The irony, of course, is that if Trimble weren't so gifted, and at times transcendent, the team wouldn't ask him to step up in that way, to fundamentally change. But he is, and they do.

Sulaimon knows leadership is not instinctual for the sophomore, so he consciously tries to boost Trimble's confidence and to prod him, even gradually, to assume that role. Before every game, Sulaimon walks up to each teammate for a quick pep talk, and Trimble is always his last stop. "He's the lead guard. He's the extension of the coach," Sulaimon says. "When it's the face of your program, it means that much more."

WHEN TRIMBLE WAS 5, his mother, Kim, enrolled him in the local Boys and Girls Club football and basketball programs. Her son was so withdrawn that she hoped to nudge him out of his shell. He took to basketball, but 15 years later, the shell remains.

"He's a true introvert," she says. "And for introverts, for them to speak and speak a lot, that is ... that's a struggle. For someone with that type of personality, it wears them out."

During Trimble's freshman year, his teammates introduced him around College Park, only to leave people wondering why the star point guard seemed so uncomfortable. "They'd ask, 'What's wrong with you? Why don't you talk?'" Trimble recalls.

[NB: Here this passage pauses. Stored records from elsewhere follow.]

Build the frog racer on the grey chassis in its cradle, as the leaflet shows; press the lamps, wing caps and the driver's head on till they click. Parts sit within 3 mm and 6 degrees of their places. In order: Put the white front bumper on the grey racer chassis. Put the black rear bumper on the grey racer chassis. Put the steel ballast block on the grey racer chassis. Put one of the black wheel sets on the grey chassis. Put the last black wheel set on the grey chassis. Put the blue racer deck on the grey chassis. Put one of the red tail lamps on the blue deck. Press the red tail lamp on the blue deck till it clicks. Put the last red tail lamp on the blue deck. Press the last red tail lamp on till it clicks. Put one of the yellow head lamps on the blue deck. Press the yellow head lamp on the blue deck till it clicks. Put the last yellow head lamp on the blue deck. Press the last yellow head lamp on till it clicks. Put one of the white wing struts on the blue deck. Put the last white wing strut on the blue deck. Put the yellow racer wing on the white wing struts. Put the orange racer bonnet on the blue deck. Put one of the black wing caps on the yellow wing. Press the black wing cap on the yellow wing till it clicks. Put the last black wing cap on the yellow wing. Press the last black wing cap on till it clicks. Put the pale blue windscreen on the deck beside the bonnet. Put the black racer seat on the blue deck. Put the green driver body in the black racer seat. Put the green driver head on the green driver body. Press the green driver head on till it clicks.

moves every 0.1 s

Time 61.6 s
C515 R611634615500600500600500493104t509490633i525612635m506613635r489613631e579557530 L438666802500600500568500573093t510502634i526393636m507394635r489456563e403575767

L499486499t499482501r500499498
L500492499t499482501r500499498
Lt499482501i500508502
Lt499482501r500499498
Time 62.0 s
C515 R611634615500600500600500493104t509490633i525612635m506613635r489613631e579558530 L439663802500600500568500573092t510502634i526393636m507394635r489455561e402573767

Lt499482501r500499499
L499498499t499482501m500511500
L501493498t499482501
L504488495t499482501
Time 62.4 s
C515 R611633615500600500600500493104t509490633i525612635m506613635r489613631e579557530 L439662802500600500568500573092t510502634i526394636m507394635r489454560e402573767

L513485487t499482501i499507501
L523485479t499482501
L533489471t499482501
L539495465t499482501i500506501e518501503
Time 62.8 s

By now, his teammates have seen Trimble open up. They know his penchant for outlandish socks, the way he loves to insist that he's the "cutest player on the team." But when nudged outside his comfort zone, Trimble is still inclined to recede to the background. "Coach Turgeon expects me to be the leader on the team," he says. "But it's tough for me; I'm used to other people talking."

Still, Trimble is working toward a version 2.0, a project that both Turgeon and his teammates say has already paid dividends. Now when he sees Dodd not setting his pick hard enough in practice, he pulls him aside. And, after a loss to Michigan on Jan. 12, he texted guard Jaylen Brantley to tell him he'd need his help to rebound from a frustrating two-point outing.

This isn't the first time Trimble has had to rebrand himself. In high school, the shooting guard excelled as a scorer -- "Melo scored 30 points more times than I can remember," says Joe Wootten, his high school coach in Arlington, Virginia -- but his 6-foot-2, 175-pound frame proved more problematic. So between Trimble's sophomore and junior years, Wootten told him what he'd need to do to make it to the next level: become a point guard. "Scoring was all I knew," Trimble says. "I didn't know how to make a pocket pass, or how to hit the open guy, or get my teammates involved. I didn't know how to do any of that."

He confesses that he still looks for the rim first. But what he has come to master, Turgeon says, is embracing when he needs to and when he doesn't. His assists have nearly doubled in his sophomore season (5.3 per game), and his points are slightly down (14.4). And that, Turgeon points out, is good news for his Terrapins: "If he needed to get 20, he'd get 20. He's such a better player this year. It's not even close."

This season he is as likely to spy an open teammate beneath the basket as to launch a 3. And Maryland has infused enough talent around Trimble -- from experienced transfers (Sulaimon, Carter) to blue-chip preps (Diamond Stone, the country's sixth-ranked recruit in 2015) -- that this squad can win games even with the reserved version of him. But the NCAA tournament awaits. And if Trimble's first stab at self-reimagination was to determine how far he could go as a player, his next one may well dictate how far he and his teammates can go together. "They say they want me to act like it's my team," he says.

People want to follow Trimble. He just has to take the lead.